David Brown, commercial director of LSL Property Services comments:
“Static house prices don’t mean property values are standing still. For buyers looking to get onto the market, 0% price growth means that in real terms property is becoming more affordable. With inflation running at 5%, the real cost of property is getting smaller and smaller, which is good news for buyers and mortgage borrowers alike.
“The resilience of property prices indicates that mortgage lenders and property buyers have not so far been spooked by the gloomy news emerging from the Eurozone. Although prices have declined by 0.7% since November 2010, the rate of annual price decreases slowed everywhere except the North West and the East Midlands, with London - buoyed by foreign investors seeking a safe haven in the capital’s bricks and mortar - showing an acceleration in price rises to 3.1% last month.
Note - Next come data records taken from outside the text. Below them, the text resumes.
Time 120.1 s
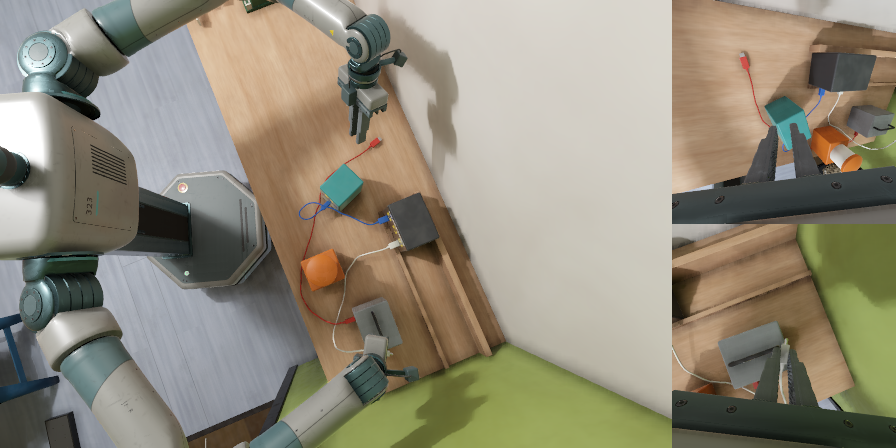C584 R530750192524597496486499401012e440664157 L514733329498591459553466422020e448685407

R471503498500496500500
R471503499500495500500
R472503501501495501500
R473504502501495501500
"Low mortgage rates, along with the stamp duty holiday on properties below £250,000 and the modest boost provided by the government’s FirstBuy scheme, have all contributed to prevent larger falls in 2011.
“According to the Council of Mortgage Lenders, mortgage lending increased 9.8% in the year to October and has risen for the last three consecutive months for the first time since the summer of 2007, which has contributed to the 4.5% rise in transactions seen last month. However, we’re yet to see any significant decrease in the size of the deposits lenders require. Among buyers who have substantial deposits, demand remains strong and the rise in mortgage volumes suggests many people in this position are taking the opportunity to secure good properties while mortgage finance and property prices make purchasing a more and more affordable option.”
Dr Peter Williams, housing market specialist and Chairman of Acadametrics, comments:
“On the basis of monthly change, house prices in November stood still. The average price in England & Wales now stands at £220,043, only £7 less than the average in October. The current average is £19,808, or 9.9%, above the price at the April 2009 trough of the last housing recession, but £11,785, or 5.1%, below the price peak of £231,828, recorded in February 2008. The relative stability in prices over the last two years is indicated, too, by our house price Index which stands, this month, at 224.0 and is virtually unchanged from the 223.9 index at January 2010.
"Since March 2010, there have, in fact, been only two months in which house prices have changed by 1% or more. However, these months (April and May this year) reflected the end March change to stamp duty levels, rather than fundamental movements in the housing markets. Nevertheless, as we show later in this report, the steady average house price for the country as a whole masks the very different patterns that currently exist at regional and county levels.
“Over the last twelve months, year on year house prices in England & Wales have fallen by -0.7%, suggesting a further slowing in the rate of annual decline from the -2.2% fall seen in June 2011. Figure 4 shows the annual house price growth for each of the regions in England & Wales over the last three months and demonstrates that house prices are falling in all regions except for Greater London. But Figure 4 also shows that there has been a reduction in the rate of annual decline of house prices in all regions except the North West.
"Last month, we were reporting the opposite trend, with all regions witnessing bigger falls in house prices on an annual basis, except for the West Midlands and Greater London. This latest shift goes against almost all the housing analysts predictions, ourselves included, and suggests that the outcome for the housing market in 2011 is likely to be closer to a fall of around -1.0%, against our earlier predictions of -2.5%. This is good news for existing owners and even for those buyers in a position to purchase who can feel more confident about entering the market.
“All recent economic news and commentary has been negative regarding future prospects - too negative, some now suggest. Indeed, our commentary shows that the housing market in 2011 has performed better than expected - low interest rates and support for borrowers in difficulty have played their part.
"Going forward, the latest Bank of England Financial Stability report issued on 1st December commented that ‘forward looking indicators of housing market activity have remained weak’ while the Office for Budget Responsibility Economic and Fiscal Outlook published at the end of November suggested that house prices would fall slightly in 2012 and that transactions would remain subdued.
"Underpinning both sets of commentary is a recognition of tighter credit conditions and a lack of consumer confidence and capacity. David Miles, an external member of the Bank’s Monetary Policy Committee, set out in a recent speech the view that the housing market was in transition and that it might ‘never look quite the same again’.
This followed similar comments by Charlie Bean, earlier in the month. As we write, Andy Haldane, Director of Financial Stability at the Bank, has warned of funding difficulties for banks. If these result in higher interest rates and fewer mortgages, the housing market will most certainly be affected.
"Major change is underway in the housing market but it is important not to let this lead to a view the new world might be unrecognisable. Although there will be more renters, home ownership will remain the dominant tenure and there will be a continued flow of households onto the housing ladder. Households will continue to move reflecting job and personal circumstances. Perhaps the big unknowns at this stage are the likely output of new homes and the flow of mortgage finance.